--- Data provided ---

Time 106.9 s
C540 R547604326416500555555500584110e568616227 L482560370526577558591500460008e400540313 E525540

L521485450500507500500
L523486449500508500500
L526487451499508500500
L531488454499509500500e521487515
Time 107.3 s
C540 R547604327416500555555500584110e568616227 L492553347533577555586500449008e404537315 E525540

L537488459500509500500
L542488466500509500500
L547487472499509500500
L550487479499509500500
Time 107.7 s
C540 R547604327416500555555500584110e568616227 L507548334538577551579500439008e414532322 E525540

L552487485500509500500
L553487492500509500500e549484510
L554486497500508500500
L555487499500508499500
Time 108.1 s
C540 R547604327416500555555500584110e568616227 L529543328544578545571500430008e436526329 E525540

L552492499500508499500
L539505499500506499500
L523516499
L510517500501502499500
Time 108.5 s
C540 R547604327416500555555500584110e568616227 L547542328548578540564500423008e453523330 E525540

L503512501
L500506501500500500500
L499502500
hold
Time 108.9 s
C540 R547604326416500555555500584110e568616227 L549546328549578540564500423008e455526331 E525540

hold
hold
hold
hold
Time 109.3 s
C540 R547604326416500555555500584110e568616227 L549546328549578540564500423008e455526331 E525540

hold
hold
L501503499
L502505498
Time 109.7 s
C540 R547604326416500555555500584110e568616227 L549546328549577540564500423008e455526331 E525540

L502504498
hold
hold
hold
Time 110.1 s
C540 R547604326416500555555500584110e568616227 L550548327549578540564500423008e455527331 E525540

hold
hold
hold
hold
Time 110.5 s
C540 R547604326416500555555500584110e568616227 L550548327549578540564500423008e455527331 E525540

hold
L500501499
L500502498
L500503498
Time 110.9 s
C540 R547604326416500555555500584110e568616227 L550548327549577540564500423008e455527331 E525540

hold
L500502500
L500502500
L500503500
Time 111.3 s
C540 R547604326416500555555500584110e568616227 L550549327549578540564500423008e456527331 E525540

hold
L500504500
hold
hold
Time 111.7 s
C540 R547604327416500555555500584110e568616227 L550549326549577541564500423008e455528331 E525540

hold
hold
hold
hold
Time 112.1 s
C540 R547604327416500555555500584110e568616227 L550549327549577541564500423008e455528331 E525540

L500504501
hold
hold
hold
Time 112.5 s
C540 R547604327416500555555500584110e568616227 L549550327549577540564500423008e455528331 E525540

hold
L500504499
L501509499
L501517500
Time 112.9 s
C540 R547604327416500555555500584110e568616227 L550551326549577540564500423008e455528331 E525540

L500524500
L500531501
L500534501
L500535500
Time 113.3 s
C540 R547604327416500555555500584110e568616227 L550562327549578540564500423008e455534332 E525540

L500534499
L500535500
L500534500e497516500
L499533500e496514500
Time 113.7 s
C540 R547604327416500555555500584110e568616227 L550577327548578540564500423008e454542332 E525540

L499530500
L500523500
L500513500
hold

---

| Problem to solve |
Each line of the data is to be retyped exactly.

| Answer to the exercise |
Time 106.9 s
C540 R547604326416500555555500584110e568616227 L482560370526577558591500460008e400540313 E525540

L521485450500507500500
L523486449500508500500
L526487451499508500500
L531488454499509500500e521487515
Time 107.3 s
C540 R547604327416500555555500584110e568616227 L492553347533577555586500449008e404537315 E525540

L537488459500509500500
L542488466500509500500
L547487472499509500500
L550487479499509500500
Time 107.7 s
C540 R547604327416500555555500584110e568616227 L507548334538577551579500439008e414532322 E525540

L552487485500509500500
L553487492500509500500e549484510
L554486497500508500500
L555487499500508499500
Time 108.1 s
C540 R547604327416500555555500584110e568616227 L529543328544578545571500430008e436526329 E525540

L552492499500508499500
L539505499500506499500
L523516499
L510517500501502499500
Time 108.5 s
C540 R547604327416500555555500584110e568616227 L547542328548578540564500423008e453523330 E525540

L503512501
L500506501500500500500
L499502500
hold
Time 108.9 s
C540 R547604326416500555555500584110e568616227 L549546328549578540564500423008e455526331 E525540

hold
hold
hold
hold
Time 109.3 s
C540 R547604326416500555555500584110e568616227 L549546328549578540564500423008e455526331 E525540

hold
hold
L501503499
L502505498
Time 109.7 s
C540 R547604326416500555555500584110e568616227 L549546328549577540564500423008e455526331 E525540

L502504498
hold
hold
hold
Time 110.1 s
C540 R547604326416500555555500584110e568616227 L550548327549578540564500423008e455527331 E525540

hold
hold
hold
hold
Time 110.5 s
C540 R547604326416500555555500584110e568616227 L550548327549578540564500423008e455527331 E525540

hold
L500501499
L500502498
L500503498
Time 110.9 s
C540 R547604326416500555555500584110e568616227 L550548327549577540564500423008e455527331 E525540

hold
L500502500
L500502500
L500503500
Time 111.3 s
C540 R547604326416500555555500584110e568616227 L550549327549578540564500423008e456527331 E525540

hold
L500504500
hold
hold
Time 111.7 s
C540 R547604327416500555555500584110e568616227 L550549326549577541564500423008e455528331 E525540

hold
hold
hold
hold
Time 112.1 s
C540 R547604327416500555555500584110e568616227 L550549327549577541564500423008e455528331 E525540

L500504501
hold
hold
hold
Time 112.5 s
C540 R547604327416500555555500584110e568616227 L549550327549577540564500423008e455528331 E525540

hold
L500504499
L501509499
L501517500
Time 112.9 s
C540 R547604327416500555555500584110e568616227 L550551326549577540564500423008e455528331 E525540

L500524500
L500531501
L500534501
L500535500
Time 113.3 s
C540 R547604327416500555555500584110e568616227 L550562327549578540564500423008e455534332 E525540

L500534499
L500535500
L500534500e497516500
L499533500e496514500
Time 113.7 s
C540 R547604327416500555555500584110e568616227 L550577327548578540564500423008e454542332 E525540

L499530500
L500523500
L500513500
hold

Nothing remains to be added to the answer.